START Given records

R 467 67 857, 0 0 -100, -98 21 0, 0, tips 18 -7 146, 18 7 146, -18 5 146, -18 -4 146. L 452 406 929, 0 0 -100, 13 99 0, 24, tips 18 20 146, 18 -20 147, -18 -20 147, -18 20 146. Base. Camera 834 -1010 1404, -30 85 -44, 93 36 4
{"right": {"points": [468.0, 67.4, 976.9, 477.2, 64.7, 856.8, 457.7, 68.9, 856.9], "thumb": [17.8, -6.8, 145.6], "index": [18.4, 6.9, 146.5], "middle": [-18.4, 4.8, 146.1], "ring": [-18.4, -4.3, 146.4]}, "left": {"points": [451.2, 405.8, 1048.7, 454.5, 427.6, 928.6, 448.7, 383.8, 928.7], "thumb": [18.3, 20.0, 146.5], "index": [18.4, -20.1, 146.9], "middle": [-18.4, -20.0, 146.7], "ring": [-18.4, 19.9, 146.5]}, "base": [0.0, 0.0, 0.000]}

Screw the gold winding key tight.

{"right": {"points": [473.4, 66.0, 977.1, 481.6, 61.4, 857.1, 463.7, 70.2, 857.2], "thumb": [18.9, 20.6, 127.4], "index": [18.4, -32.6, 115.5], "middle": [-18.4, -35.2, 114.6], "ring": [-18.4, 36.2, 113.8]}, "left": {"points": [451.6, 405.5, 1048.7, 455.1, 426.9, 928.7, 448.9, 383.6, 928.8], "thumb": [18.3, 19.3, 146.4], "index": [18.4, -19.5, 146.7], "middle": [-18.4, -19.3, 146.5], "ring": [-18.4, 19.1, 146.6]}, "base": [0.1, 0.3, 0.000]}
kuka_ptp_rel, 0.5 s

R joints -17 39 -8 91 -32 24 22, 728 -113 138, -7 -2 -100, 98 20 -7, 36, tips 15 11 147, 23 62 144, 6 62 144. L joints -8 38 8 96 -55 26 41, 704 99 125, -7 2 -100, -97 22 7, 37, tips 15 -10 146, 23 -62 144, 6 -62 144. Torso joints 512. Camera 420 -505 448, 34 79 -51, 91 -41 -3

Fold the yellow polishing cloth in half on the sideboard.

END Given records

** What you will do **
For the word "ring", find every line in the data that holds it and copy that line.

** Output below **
{"right": {"points": [468.0, 67.4, 976.9, 477.2, 64.7, 856.8, 457.7, 68.9, 856.9], "thumb": [17.8, -6.8, 145.6], "index": [18.4, 6.9, 146.5], "middle": [-18.4, 4.8, 146.1], "ring": [-18.4, -4.3, 146.4]}, "left": {"points": [451.2, 405.8, 1048.7, 454.5, 427.6, 928.6, 448.7, 383.8, 928.7], "thumb": [18.3, 20.0, 146.5], "index": [18.4, -20.1, 146.9], "middle": [-18.4, -20.0, 146.7], "ring": [-18.4, 19.9, 146.5]}, "base": [0.0, 0.0, 0.000]}
{"right": {"points": [473.4, 66.0, 977.1, 481.6, 61.4, 857.1, 463.7, 70.2, 857.2], "thumb": [18.9, 20.6, 127.4], "index": [18.4, -32.6, 115.5], "middle": [-18.4, -35.2, 114.6], "ring": [-18.4, 36.2, 113.8]}, "left": {"points": [451.6, 405.5, 1048.7, 455.1, 426.9, 928.7, 448.9, 383.6, 928.8], "thumb": [18.3, 19.3, 146.4], "index": [18.4, -19.5, 146.7], "middle": [-18.4, -19.3, 146.5], "ring": [-18.4, 19.1, 146.6]}, "base": [0.1, 0.3, 0.000]}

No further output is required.